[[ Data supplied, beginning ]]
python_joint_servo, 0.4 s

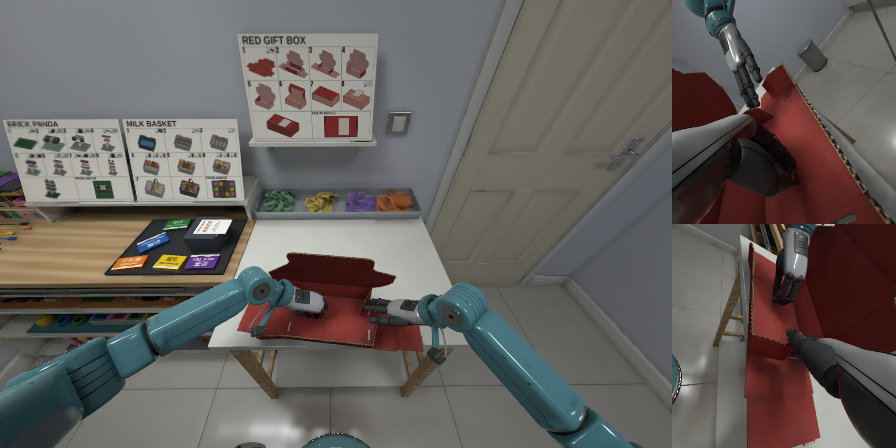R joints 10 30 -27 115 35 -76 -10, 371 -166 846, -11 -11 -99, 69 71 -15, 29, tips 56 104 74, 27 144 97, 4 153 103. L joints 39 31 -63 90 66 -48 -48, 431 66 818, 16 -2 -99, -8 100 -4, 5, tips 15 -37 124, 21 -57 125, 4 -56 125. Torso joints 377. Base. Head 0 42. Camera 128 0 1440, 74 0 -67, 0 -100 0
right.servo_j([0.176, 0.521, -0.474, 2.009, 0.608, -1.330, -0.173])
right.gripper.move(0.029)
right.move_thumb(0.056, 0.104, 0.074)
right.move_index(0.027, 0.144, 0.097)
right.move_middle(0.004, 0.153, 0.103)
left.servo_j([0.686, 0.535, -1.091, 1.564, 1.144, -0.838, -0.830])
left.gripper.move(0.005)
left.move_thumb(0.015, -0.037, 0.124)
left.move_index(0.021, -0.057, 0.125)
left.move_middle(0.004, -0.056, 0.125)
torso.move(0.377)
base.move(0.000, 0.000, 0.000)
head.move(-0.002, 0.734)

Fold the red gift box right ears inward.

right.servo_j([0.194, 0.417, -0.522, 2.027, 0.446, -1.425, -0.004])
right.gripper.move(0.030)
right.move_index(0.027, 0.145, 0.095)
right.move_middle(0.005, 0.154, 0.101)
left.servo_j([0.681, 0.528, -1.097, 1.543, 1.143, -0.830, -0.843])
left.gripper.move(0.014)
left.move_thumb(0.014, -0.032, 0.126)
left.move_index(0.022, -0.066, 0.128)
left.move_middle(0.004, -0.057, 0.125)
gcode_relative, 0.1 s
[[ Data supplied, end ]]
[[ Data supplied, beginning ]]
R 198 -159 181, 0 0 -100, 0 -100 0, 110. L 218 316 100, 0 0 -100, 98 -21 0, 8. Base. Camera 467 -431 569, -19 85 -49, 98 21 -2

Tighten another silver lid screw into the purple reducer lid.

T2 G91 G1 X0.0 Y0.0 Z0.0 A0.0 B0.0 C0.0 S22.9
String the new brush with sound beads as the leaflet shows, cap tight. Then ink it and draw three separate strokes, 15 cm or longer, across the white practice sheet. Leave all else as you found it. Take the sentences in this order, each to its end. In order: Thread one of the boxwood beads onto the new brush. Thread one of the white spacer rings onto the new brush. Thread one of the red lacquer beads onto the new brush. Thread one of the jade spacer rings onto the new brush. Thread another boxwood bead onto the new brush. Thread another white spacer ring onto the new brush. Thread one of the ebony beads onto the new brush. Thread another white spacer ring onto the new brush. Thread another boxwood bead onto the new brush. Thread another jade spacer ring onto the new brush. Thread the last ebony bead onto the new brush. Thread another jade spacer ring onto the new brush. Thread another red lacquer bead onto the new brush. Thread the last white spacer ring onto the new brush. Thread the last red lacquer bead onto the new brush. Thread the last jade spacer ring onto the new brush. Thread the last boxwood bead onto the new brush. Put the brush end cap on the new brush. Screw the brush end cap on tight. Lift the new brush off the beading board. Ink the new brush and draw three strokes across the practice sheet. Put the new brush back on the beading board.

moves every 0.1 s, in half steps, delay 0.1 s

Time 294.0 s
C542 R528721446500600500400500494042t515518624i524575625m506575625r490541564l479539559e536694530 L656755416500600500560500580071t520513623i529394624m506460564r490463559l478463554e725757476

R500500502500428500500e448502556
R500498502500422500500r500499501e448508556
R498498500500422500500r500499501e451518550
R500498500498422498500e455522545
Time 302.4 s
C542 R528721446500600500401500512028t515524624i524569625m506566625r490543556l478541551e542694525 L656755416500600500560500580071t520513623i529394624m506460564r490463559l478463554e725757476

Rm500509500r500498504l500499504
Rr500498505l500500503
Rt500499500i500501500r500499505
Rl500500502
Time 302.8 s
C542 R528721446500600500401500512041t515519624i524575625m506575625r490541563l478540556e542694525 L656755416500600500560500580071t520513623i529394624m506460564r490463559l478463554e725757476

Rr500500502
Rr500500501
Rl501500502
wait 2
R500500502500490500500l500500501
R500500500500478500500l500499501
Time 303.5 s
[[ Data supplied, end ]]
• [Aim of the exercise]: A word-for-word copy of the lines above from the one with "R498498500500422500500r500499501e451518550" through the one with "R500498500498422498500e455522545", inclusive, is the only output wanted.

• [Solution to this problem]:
R498498500500422500500r500499501e451518550
R500498500498422498500e455522545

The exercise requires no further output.